Ongoing debates include the extent of tribal sovereignty over criminal jurisdiction, taxation, and natural resources, as well as struggles for recognition of treaty rights and the return of ancestral lands.

Cultural Memory

The Trail of Tears has become one of the most powerful symbols of Native American suffering and resilience. How this history is remembered, taught, and commemorated matters for both Native communities and the broader public.

Commemorations and Memorials

  • The Trail of Tears National Historic Trail was established in 1987, preserving and interpreting the removal routes across nine states.
  • Cherokee and other tribal nations hold annual remembrance events, including memorial walks along portions of the original routes.
  • Monuments and historical markers have been erected along the trail in multiple states.
  • The Cherokee Heritage Center in Tahlequah, Oklahoma, and similar institutions provide in-depth exhibits on the removal experience.

Artistic Representations

The Trail of Tears has been explored across many artistic forms. Diane Glancy's novel Pushing the Bear (1996) tells the story of the Cherokee removal through multiple voices, capturing both the physical hardship and the emotional devastation. Paintings, sculptures, and public art installations across the country depict scenes from the forced marches. Film documentaries like The Trail of Tears: Cherokee Legacy (2006) have brought this history to wider audiences.

Educational Initiatives

Incorporation of the Trail of Tears into school curricula has expanded significantly, though coverage varies widely by state. Tribal nations and cultural institutions have developed their own educational resources to ensure Native perspectives are represented. Teacher training programs and digital projects, including interactive maps and oral history archives, aim to engage new generations with this history in more meaningful ways than a single textbook chapter can provide.

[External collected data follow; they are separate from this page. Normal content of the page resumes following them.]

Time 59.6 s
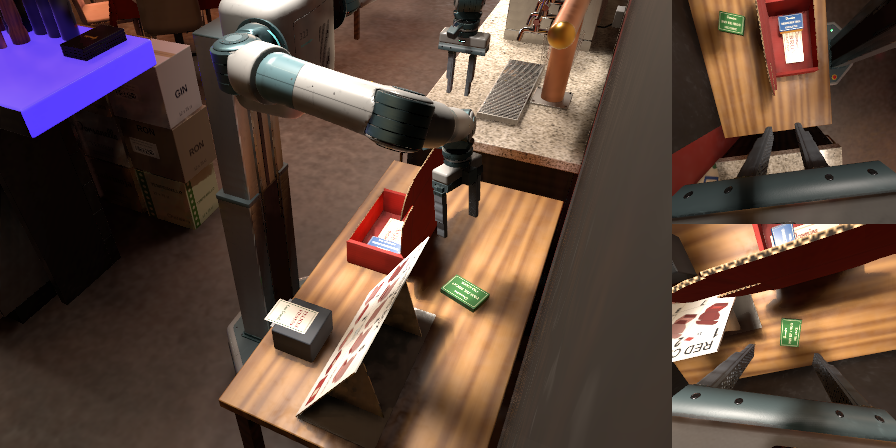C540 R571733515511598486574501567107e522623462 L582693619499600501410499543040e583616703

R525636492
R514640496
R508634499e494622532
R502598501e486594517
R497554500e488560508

Historical Interpretations

How scholars and the public understand Indian Removal has changed dramatically over time, and important debates continue.

Contemporary Accounts vs. Hindsight

In the 19th century, removal was often framed as a benevolent policy that would protect Native Americans from the inevitable advance of white civilization. Andrew Jackson himself used this paternalistic language in his public statements.

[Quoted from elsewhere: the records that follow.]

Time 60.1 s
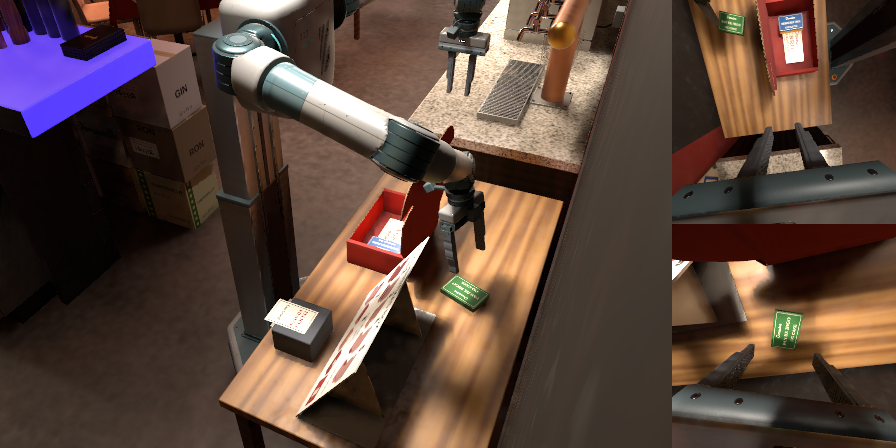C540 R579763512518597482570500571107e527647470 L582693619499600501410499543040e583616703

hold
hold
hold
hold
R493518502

Modern scholarship has thoroughly dismantled these justifications, emphasizing the coercive and devastating nature of removal. A major shift has been the increased incorporation of Native American perspectives and oral histories, which tell a very different story than the official government records.

Genocide Debate

Whether Indian Removal constitutes genocide remains an active scholarly debate. The question centers on the UN definition of genocide (1948), which includes acts committed "with intent to destroy, in whole or in part, a national, ethnical, racial or religious group."

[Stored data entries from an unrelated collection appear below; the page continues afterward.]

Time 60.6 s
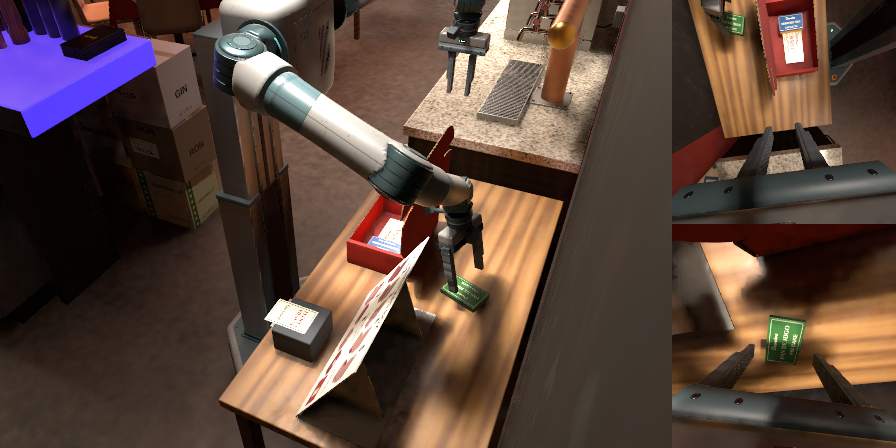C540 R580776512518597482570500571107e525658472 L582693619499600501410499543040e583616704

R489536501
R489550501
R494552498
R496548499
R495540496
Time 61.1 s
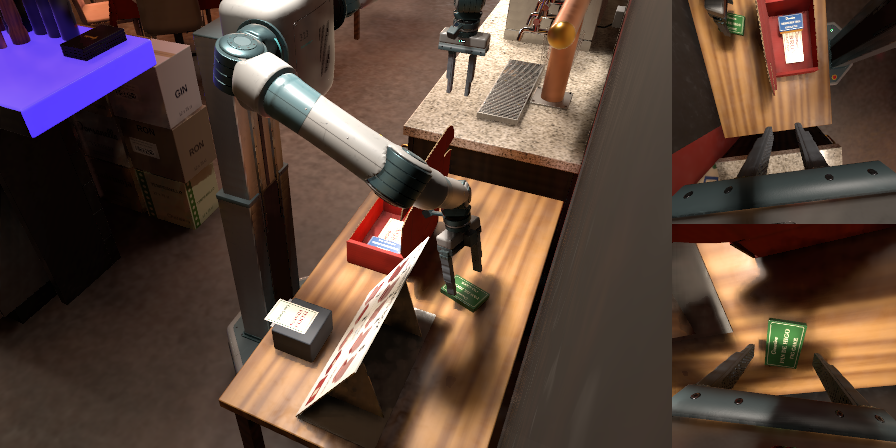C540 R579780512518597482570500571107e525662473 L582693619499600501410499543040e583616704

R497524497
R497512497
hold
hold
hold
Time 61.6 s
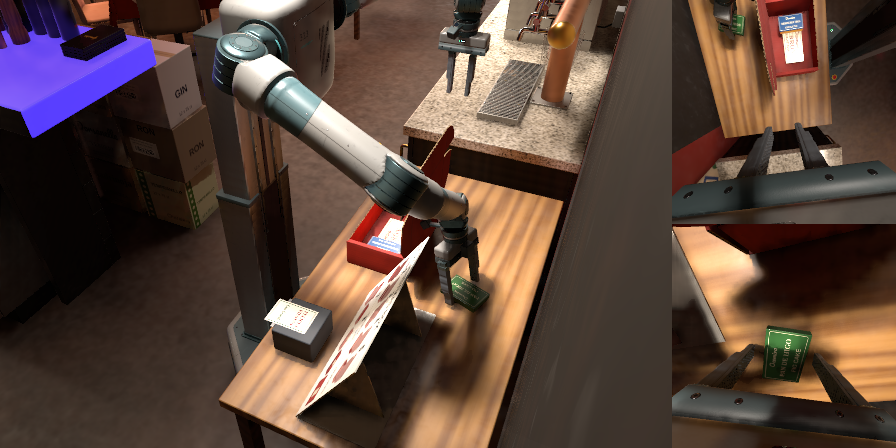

Some scholars argue that the death toll, cultural destruction, and deliberate nature of removal meet this definition. Others contend that while removal was devastating and unjust, the primary intent was land acquisition rather than the destruction of Native peoples as such. This debate is part of a broader discussion about whether the cumulative effect of U.S. policies toward Native Americans, from removal through boarding schools, constitutes a pattern of genocide.

Reconciliation Efforts

Steps toward acknowledgment and reconciliation have been slow but ongoing:

  • Several state governments have issued official apologies for their roles in Indian Removal.
  • Congress passed the Native American Apology Resolution in 2009, though it was signed quietly and included a disclaimer that it could not be used to support legal claims.
  • Tribal-led initiatives focus on healing historical trauma and strengthening cultural continuity.
  • Collaborative projects between tribes, governments, and academic institutions work to address the legacies of removal, though many Native advocates argue that meaningful reconciliation requires concrete action, not just symbolic gestures.